Andrew Brown looks at the recent report on attendance in the Church of England and wonders “whether things are going to change, or whether the church will pootle along, like an exhausted cyclist, until it finally wobbles over and collapses.”
One thing he notices is that the more you live in your own world, cut off from the culture, the more likely decline will be. A similar mistake is to assume that since we’ve always been there then we will always be there.
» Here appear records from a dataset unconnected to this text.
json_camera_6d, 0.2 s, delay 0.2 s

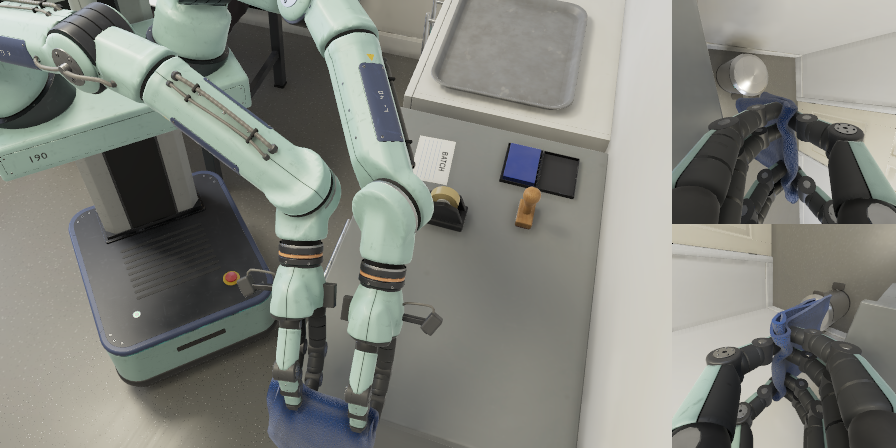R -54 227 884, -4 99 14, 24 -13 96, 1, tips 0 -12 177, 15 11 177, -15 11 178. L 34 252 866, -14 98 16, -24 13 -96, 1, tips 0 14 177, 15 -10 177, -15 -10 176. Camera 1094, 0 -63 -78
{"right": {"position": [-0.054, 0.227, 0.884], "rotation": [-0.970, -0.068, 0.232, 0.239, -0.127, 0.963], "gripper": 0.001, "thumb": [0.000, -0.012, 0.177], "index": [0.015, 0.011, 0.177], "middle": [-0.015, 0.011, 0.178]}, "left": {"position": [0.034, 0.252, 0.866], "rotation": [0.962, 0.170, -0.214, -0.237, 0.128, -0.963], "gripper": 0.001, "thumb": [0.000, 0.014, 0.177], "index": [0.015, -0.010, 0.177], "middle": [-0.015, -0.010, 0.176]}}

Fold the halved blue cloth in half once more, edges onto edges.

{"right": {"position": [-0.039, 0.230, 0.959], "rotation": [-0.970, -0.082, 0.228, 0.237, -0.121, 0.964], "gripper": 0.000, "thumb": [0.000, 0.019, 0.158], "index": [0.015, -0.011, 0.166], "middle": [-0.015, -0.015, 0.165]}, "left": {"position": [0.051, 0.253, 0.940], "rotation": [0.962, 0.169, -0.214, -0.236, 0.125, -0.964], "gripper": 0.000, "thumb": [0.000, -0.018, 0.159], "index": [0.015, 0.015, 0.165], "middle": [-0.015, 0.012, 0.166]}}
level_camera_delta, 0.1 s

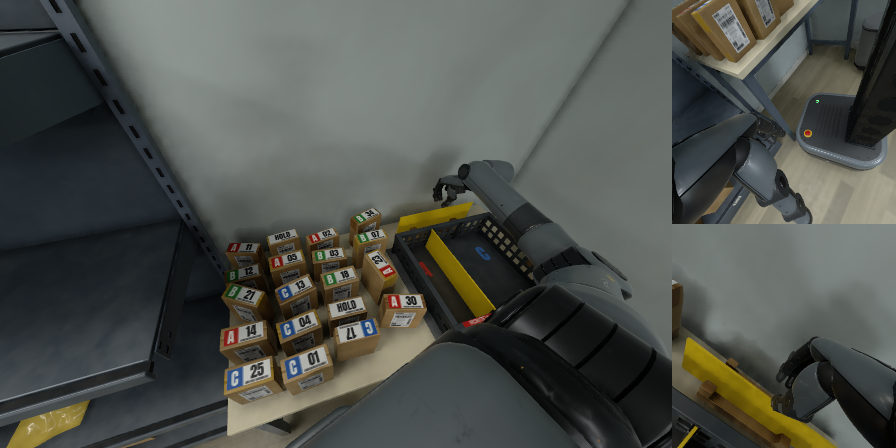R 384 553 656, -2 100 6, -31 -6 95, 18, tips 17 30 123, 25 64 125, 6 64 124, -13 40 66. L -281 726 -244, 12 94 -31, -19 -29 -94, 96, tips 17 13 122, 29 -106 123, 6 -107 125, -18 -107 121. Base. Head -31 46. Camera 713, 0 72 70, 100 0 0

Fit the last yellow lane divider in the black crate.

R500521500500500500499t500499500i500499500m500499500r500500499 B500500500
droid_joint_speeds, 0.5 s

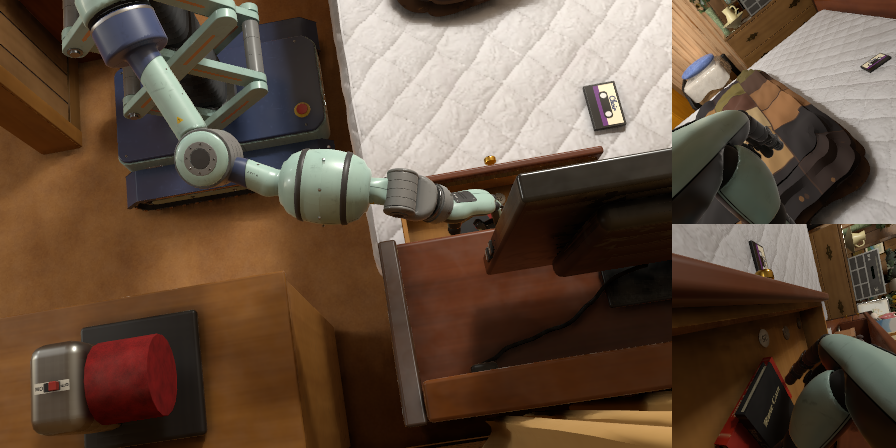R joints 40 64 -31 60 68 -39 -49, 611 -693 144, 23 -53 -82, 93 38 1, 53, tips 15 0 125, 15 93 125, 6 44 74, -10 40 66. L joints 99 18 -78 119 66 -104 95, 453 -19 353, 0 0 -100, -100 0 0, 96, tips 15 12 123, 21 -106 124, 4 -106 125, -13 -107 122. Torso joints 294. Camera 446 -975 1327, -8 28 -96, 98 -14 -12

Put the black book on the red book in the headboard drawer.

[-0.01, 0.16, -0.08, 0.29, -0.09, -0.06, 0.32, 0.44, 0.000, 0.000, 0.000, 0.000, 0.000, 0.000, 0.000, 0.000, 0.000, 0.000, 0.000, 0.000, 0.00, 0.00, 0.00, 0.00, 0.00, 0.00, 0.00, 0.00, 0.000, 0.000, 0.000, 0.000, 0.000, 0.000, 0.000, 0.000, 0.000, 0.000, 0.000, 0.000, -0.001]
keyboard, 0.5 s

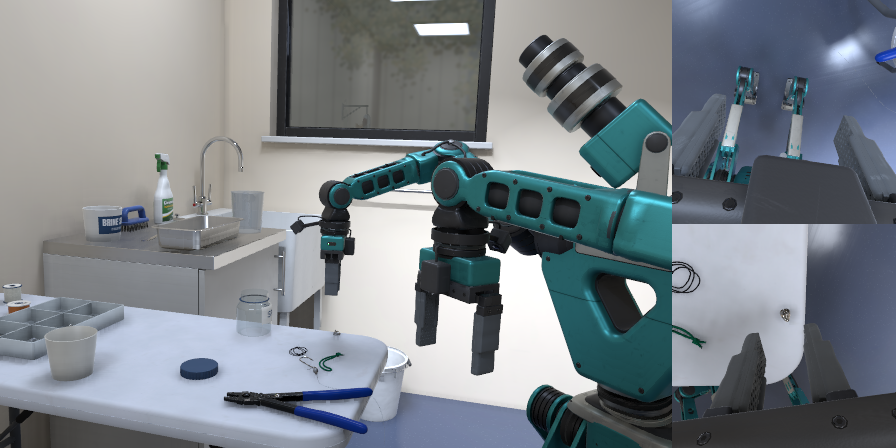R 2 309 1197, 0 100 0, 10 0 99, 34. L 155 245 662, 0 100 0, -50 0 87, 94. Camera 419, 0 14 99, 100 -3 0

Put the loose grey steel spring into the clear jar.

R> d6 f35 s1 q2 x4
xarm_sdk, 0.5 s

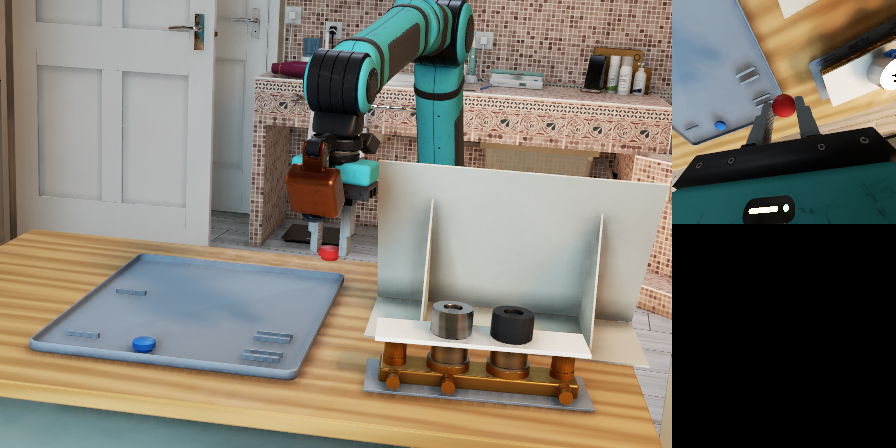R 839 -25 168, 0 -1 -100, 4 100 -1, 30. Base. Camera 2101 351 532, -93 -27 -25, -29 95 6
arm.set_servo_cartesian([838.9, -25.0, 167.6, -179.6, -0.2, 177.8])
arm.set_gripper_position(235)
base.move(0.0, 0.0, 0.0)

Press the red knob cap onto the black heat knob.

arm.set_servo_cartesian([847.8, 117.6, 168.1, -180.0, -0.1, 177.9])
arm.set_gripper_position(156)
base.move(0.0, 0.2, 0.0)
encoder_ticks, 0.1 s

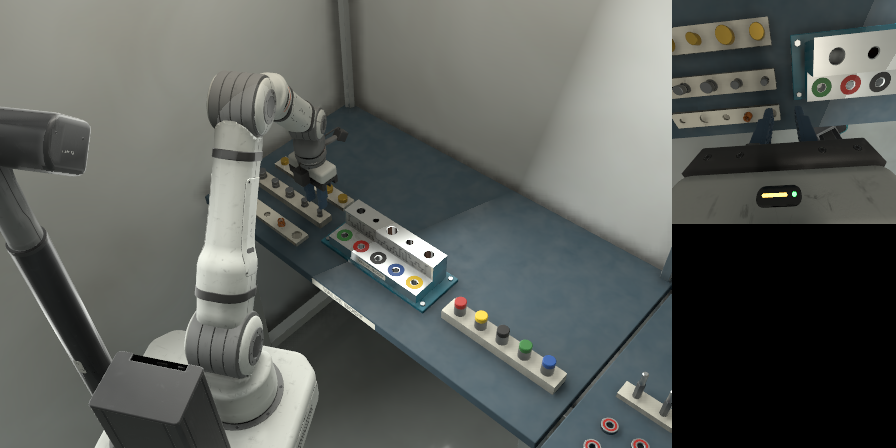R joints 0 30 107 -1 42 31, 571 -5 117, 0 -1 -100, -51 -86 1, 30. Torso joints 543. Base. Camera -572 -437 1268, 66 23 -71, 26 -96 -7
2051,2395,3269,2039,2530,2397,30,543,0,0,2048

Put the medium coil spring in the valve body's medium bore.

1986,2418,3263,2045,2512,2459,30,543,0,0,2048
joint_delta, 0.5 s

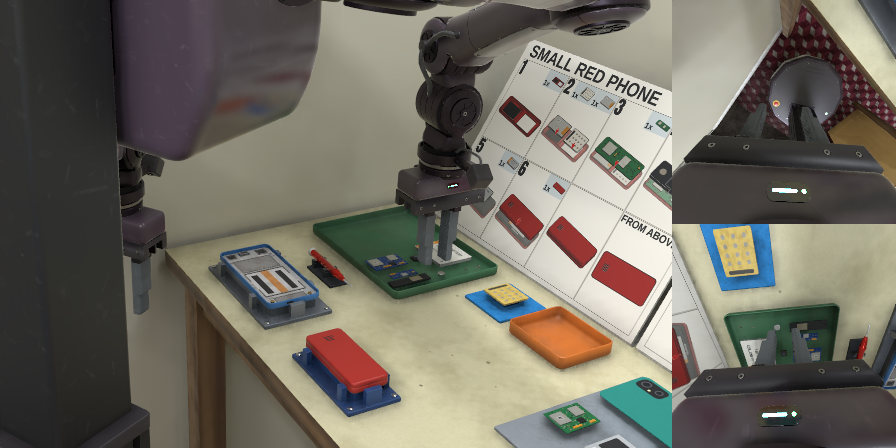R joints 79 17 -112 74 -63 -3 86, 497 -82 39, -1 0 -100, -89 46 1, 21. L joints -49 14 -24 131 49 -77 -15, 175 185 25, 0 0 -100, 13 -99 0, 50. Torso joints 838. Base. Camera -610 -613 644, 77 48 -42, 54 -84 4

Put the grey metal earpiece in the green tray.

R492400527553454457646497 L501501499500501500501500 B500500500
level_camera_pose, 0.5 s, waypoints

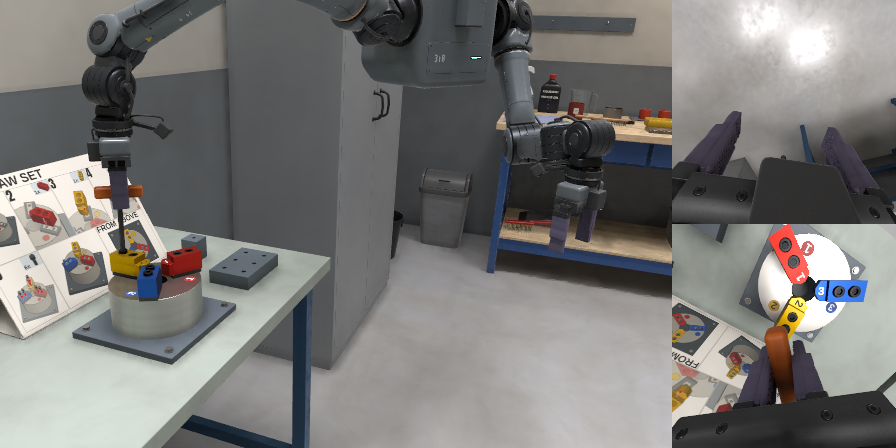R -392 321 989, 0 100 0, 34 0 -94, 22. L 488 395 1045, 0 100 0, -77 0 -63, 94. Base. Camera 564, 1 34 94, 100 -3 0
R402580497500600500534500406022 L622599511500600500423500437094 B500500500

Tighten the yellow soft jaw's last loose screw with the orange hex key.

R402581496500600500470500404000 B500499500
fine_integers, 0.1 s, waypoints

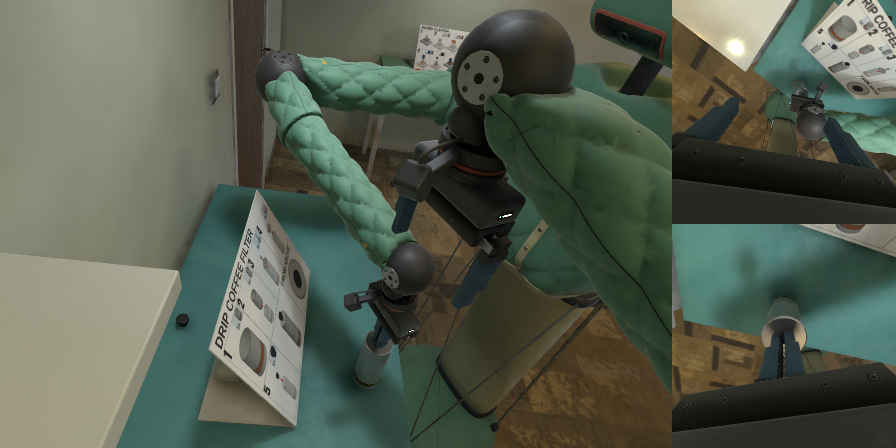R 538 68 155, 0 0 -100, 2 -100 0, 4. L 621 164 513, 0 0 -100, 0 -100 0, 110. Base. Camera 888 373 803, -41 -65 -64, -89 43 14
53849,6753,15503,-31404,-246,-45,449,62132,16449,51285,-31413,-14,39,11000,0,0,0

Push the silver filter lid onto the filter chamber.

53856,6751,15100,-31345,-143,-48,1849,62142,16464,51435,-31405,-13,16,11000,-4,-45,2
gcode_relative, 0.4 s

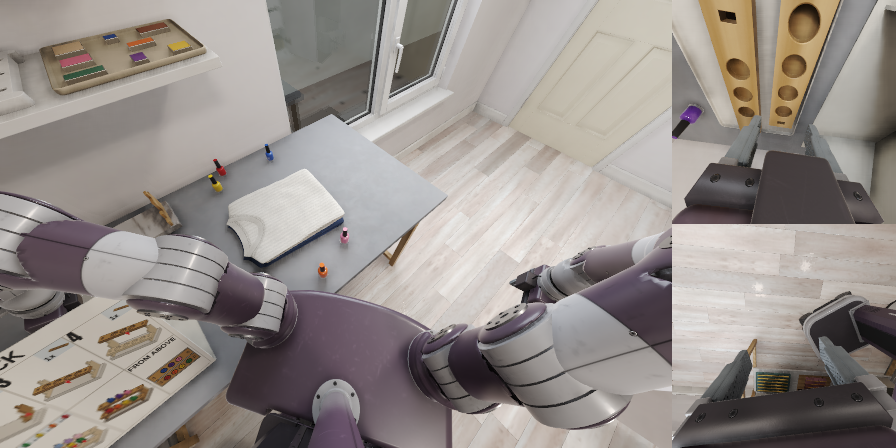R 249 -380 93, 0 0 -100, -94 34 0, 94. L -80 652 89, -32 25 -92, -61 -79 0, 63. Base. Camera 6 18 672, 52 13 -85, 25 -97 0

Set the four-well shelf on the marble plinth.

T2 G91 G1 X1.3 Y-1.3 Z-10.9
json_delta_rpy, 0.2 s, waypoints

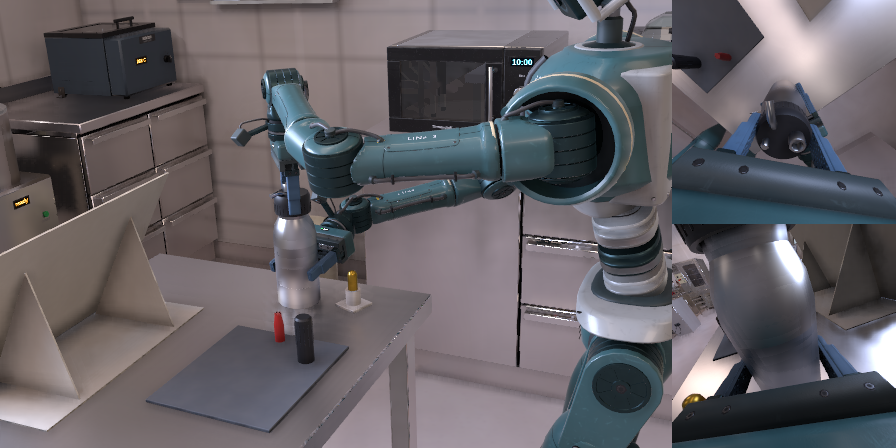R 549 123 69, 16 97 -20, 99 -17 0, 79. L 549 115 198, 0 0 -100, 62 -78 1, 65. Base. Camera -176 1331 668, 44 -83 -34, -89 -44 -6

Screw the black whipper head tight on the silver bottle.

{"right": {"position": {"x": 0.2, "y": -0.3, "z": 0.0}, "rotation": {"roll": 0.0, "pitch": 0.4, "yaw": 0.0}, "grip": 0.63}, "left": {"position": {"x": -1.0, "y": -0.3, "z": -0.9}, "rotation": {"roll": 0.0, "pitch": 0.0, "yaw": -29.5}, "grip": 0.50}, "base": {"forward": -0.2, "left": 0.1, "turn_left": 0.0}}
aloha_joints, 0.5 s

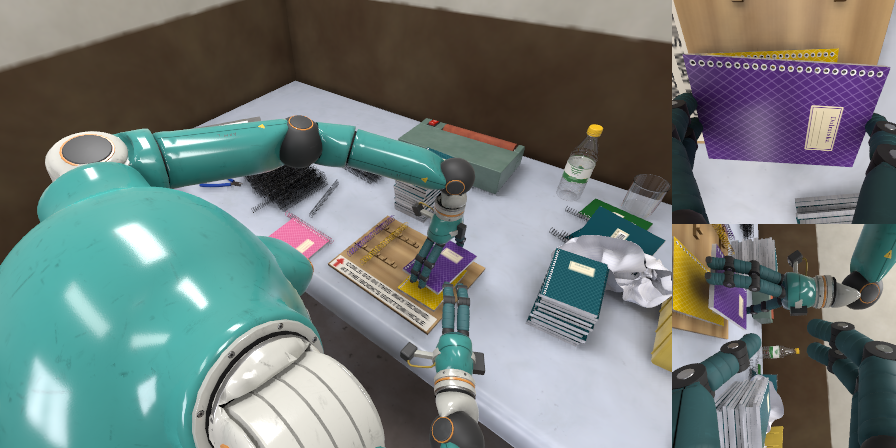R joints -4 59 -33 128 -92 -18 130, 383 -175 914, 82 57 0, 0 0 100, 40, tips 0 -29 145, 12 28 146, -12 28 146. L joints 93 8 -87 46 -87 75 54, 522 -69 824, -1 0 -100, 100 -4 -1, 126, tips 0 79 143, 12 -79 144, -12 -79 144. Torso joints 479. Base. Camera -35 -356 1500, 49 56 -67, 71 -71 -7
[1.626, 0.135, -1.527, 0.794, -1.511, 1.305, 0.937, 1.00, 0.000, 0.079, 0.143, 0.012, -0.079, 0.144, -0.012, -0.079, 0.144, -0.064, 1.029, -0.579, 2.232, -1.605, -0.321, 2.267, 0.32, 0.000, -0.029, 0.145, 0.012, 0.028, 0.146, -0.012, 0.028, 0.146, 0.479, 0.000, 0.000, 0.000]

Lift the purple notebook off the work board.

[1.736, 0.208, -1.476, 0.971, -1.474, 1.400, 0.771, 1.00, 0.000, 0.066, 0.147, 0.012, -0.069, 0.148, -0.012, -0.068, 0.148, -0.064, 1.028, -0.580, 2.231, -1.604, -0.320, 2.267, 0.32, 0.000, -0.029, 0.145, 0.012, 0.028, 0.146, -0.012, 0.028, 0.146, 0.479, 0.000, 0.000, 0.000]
From Andrew Brown’s Blog in the Guardian:
Perhaps the most interesting part of the statistics is the comparison of two dioceses, Southwark and London. In London the trend is reliably upwards from 2010 to 2011 – 3% on average weeklies. In Southwark, over the same period, it is down 5%, as it has been heading for a long time. But to the outside world, they are the same place: “London” is the city north of the Thames, and “Southwark” is the city south of the river. There really aren’t any huge theological differences between them, except that Southwark has many more, and much noisier, conservative evangelicals. But they are a minority there, too, and I don’t doubt there are theological hatreds just as vicious across the river.
What makes the difference is that the diocese of London has cared about congregational size for at least 15 years, and tried to ensure that the clergy are not content to preside over a graceful decline. Southwark has institutionally taken the existence of the Church of England for granted. You’d have thought that the release of statistics like this would have made some impression, year after year. But to believe that God will look after the Church of England demands a greater capacity for faith than believing that he exists, and perhaps that will prove impervious to evidence, right up to the final wobble, and the end.